De fato, de ano para ano, verificamos que as diversas iniciativas, realizadas no mundo, para captar a atenção da comunidade, ganham maior impacto. Contudo, apesar dos progressos, há ainda muito trabalho a fazer no que se refere ao combate ao estigma, à informação e à formação.
É essa a opinião de Luísa Calçada, geriatra da Misericórdia de Pernes. “Fala-se muito da demência, mas não se vê o trabalho feito na área. O cuidado de tratar de uma pessoa idosa que esteja envolvida na comunidade, ou mesmo estando num lar, mas que tenha as suas capacidades é diferente de tratar de uma pessoa com demência. E duas pessoas distintas com demência têm que ter um tratamento diferenciado. Há ainda muito a fazer nesta área”, afirmou.
“Temos que agir hoje, trabalhar, afincada e concertadamente, na prevenção para que possamos dar melhor qualidade de vida às pessoas com demência, famílias e cuidadores”, concluiu.

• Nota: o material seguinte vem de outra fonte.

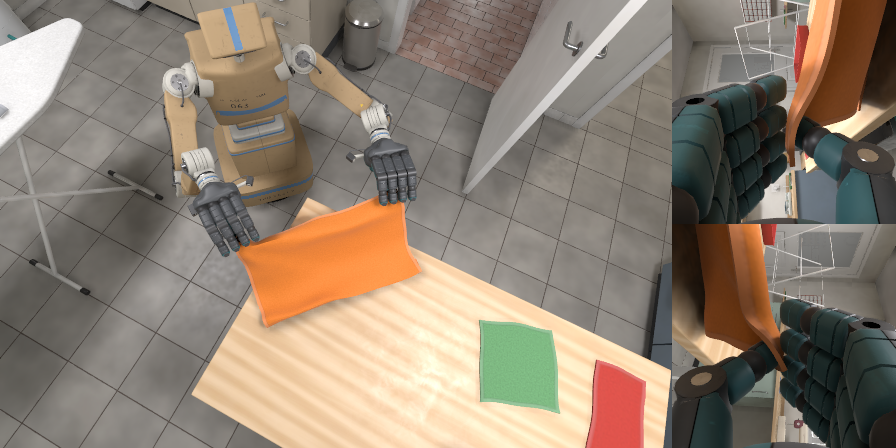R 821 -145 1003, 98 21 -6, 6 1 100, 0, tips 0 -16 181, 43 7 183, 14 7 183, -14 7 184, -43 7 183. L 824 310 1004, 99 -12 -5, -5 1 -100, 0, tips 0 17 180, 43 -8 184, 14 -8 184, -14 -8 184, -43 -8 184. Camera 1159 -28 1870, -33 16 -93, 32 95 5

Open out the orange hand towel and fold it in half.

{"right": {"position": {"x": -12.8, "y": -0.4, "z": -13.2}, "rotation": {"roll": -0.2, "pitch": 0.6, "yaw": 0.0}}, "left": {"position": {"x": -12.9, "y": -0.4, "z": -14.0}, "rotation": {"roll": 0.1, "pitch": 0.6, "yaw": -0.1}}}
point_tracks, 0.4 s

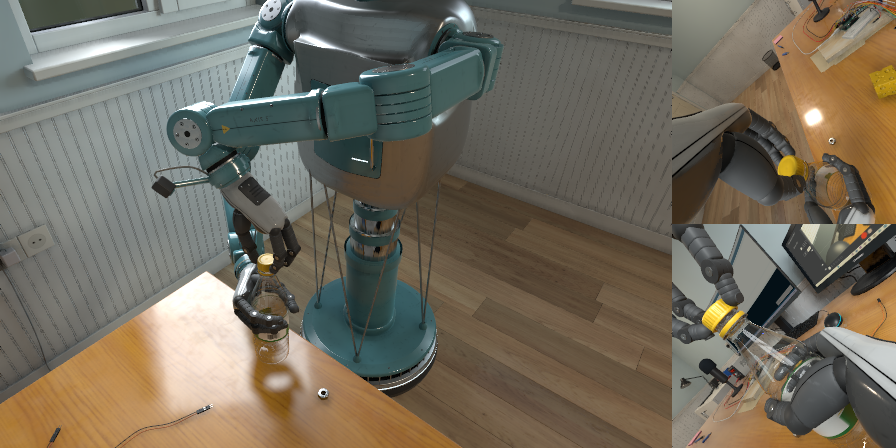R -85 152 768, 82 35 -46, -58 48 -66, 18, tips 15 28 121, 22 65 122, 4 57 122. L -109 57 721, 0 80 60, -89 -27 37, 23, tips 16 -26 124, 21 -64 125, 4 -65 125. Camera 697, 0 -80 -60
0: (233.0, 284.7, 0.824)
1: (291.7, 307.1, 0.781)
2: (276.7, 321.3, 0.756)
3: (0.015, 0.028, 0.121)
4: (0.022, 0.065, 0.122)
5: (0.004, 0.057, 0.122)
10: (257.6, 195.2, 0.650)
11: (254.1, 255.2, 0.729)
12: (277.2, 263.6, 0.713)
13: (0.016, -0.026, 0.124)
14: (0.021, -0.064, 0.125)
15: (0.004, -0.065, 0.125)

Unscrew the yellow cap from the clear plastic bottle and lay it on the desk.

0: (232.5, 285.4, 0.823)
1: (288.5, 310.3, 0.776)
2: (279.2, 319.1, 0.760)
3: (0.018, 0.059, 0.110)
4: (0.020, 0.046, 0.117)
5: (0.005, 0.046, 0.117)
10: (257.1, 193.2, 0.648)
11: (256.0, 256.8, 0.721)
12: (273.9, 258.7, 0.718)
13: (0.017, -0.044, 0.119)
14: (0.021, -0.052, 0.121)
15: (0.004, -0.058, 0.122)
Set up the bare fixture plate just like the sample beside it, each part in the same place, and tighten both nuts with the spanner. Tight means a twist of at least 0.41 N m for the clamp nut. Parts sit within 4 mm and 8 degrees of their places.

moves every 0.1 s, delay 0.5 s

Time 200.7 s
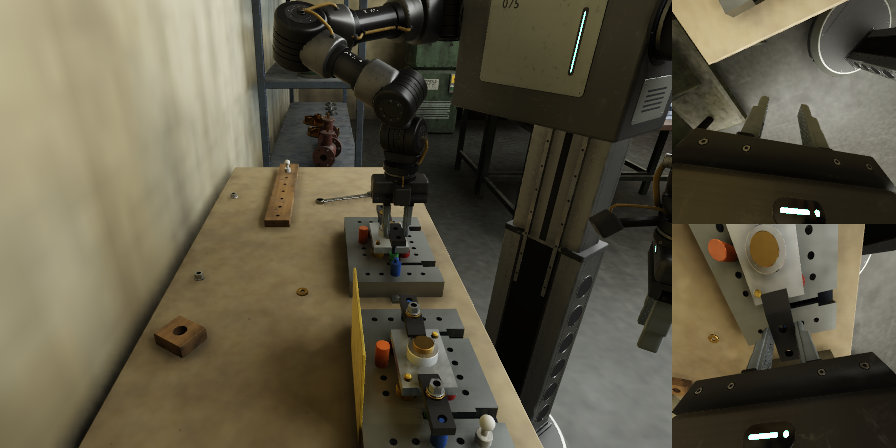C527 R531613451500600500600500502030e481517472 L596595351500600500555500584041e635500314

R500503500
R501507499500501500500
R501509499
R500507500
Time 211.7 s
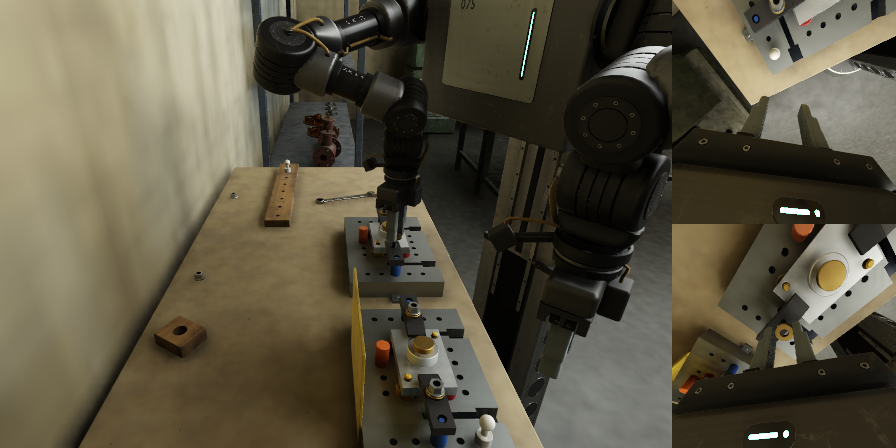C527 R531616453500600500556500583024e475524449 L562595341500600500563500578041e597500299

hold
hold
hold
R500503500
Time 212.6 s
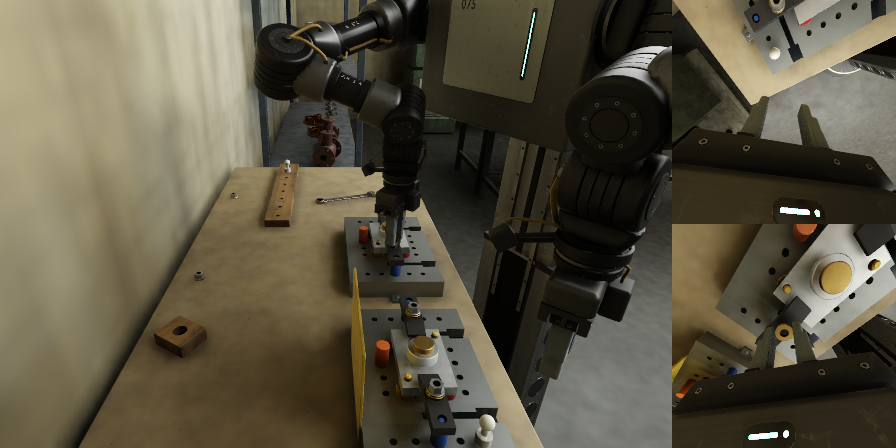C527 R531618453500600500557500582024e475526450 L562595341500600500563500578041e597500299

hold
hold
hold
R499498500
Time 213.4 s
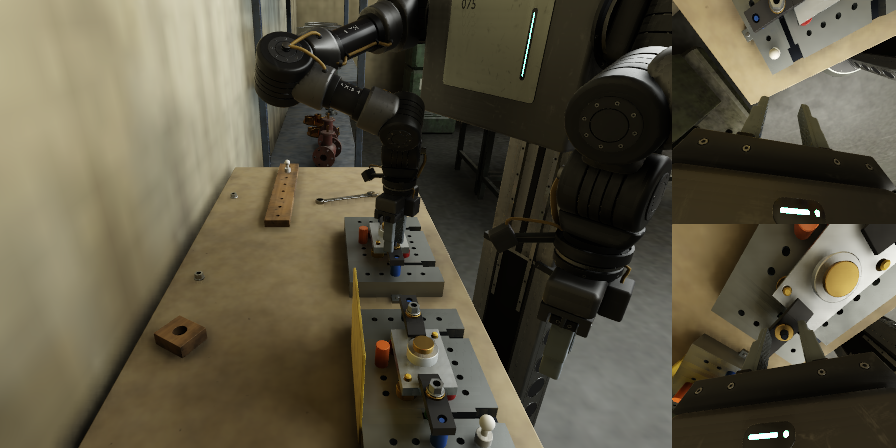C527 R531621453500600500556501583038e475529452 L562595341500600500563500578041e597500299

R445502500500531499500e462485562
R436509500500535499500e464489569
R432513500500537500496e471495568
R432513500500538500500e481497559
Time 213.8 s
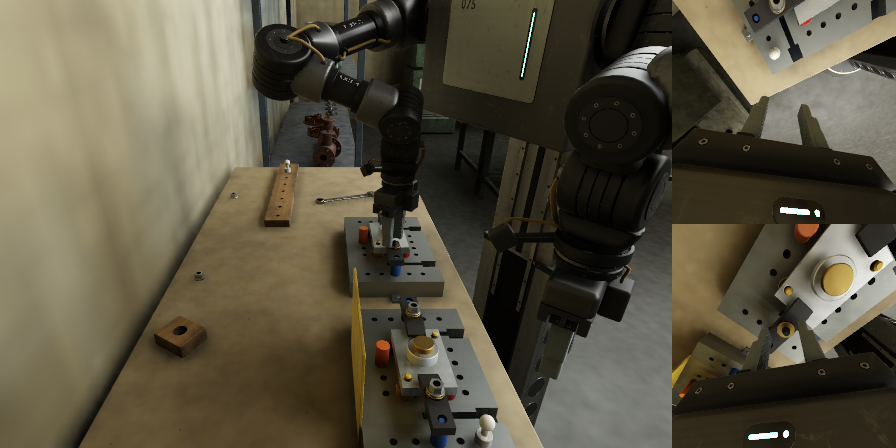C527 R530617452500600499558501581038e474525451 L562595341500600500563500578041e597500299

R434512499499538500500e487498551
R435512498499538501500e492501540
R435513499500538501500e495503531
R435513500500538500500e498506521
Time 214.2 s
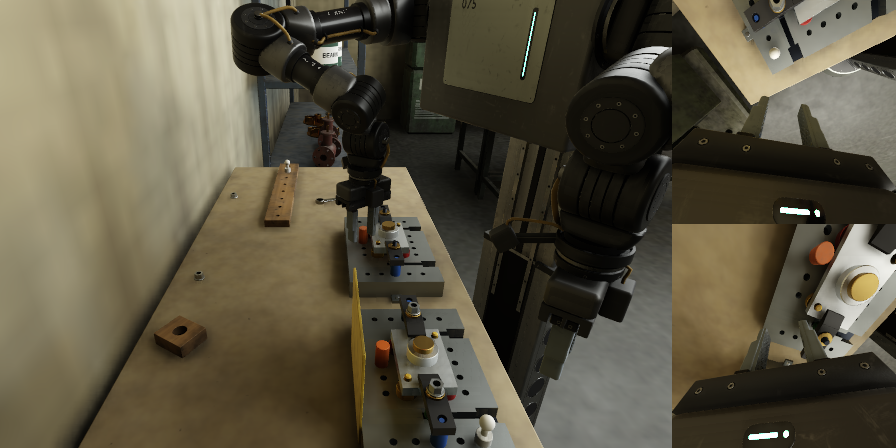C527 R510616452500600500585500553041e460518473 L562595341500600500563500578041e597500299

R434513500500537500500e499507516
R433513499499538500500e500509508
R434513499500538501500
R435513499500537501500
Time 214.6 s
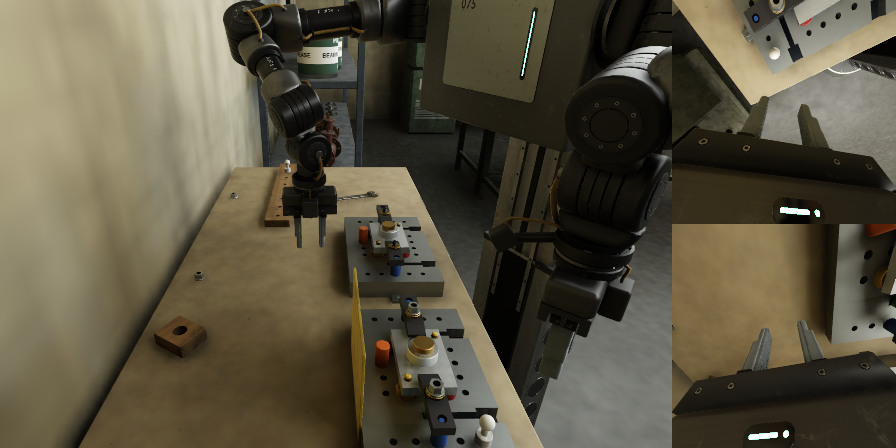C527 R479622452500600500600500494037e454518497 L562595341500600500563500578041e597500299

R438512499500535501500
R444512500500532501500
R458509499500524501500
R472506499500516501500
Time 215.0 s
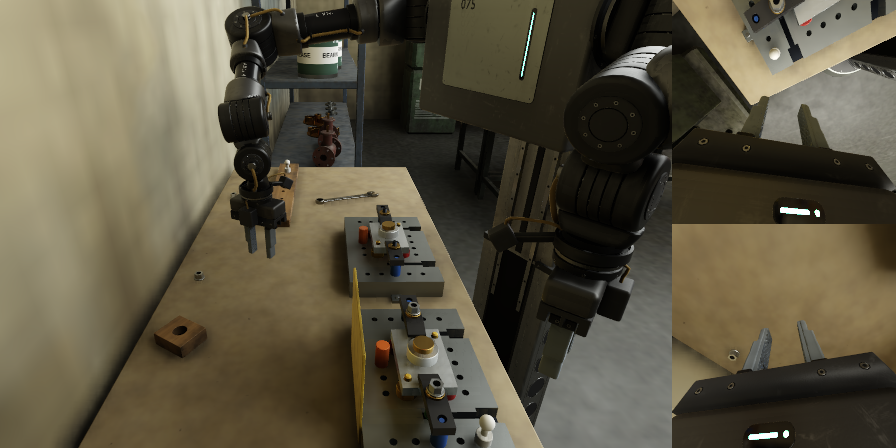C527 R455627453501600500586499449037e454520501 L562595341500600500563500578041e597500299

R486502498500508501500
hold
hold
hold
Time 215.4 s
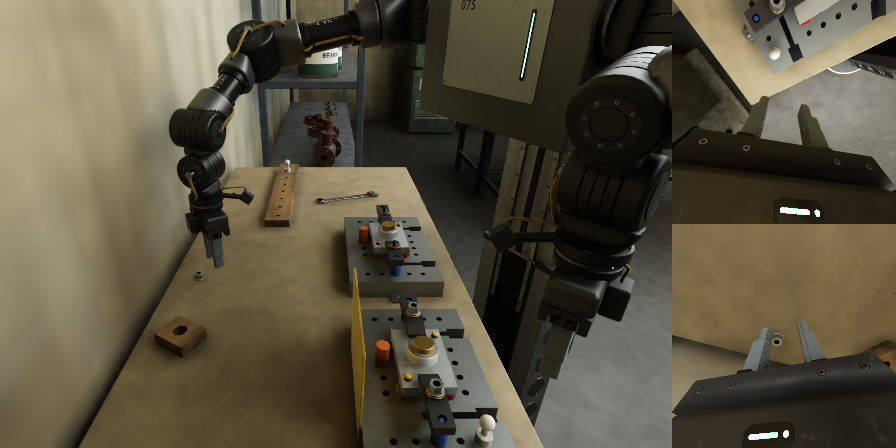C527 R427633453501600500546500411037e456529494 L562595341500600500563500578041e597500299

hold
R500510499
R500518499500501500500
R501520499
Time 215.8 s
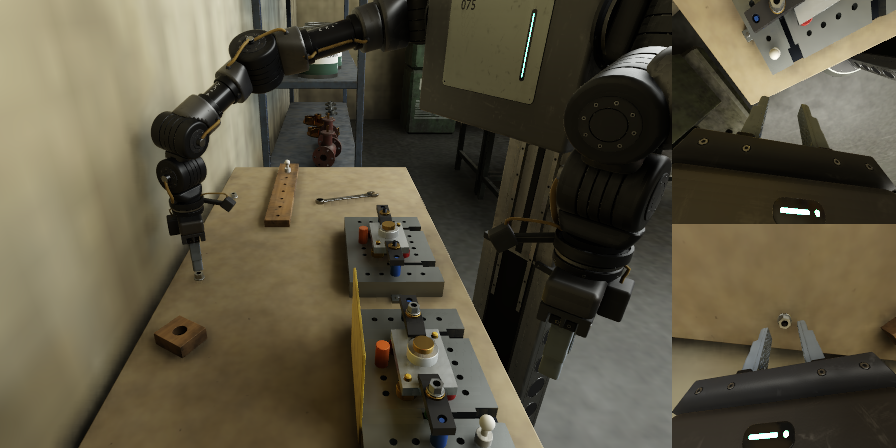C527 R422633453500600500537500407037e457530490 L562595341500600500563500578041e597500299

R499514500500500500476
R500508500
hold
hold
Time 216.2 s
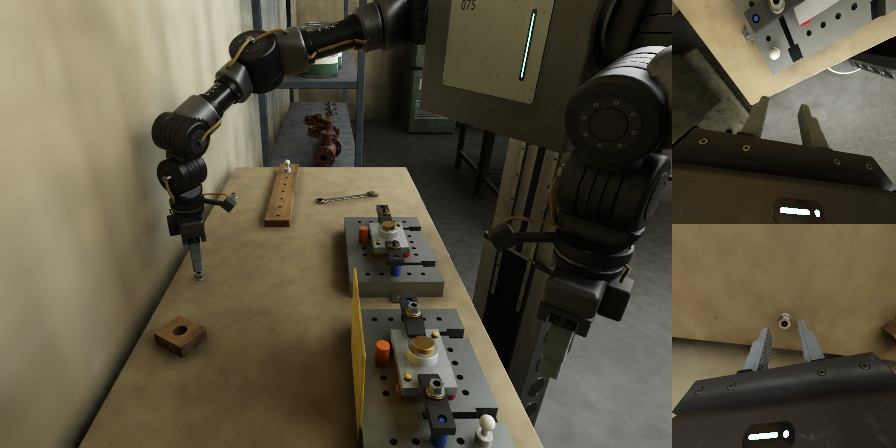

Foi precisamente esse pressuposto que esteve na base da criação, em 2016, de uma resposta especializada em demências. A obra tem o cunho pessoal do provedor da instituição, Manuel Maia Frazão, que destacou o esforço de uma “equipa comprometida” com “o cuidar com bondade” aqueles que mais precisam.
Mas, mais do que cuidar de quem sofre, para Maia Frazão, importa dar apoio às famílias. “Sabemos que as famílias, mais do que os utentes, sofrem por estar a cuidar deles. É muito desgastante. Cuidar das famílias para o descanso do cuidador é tão importante, em muitos casos, como cuidar do próprio doente”.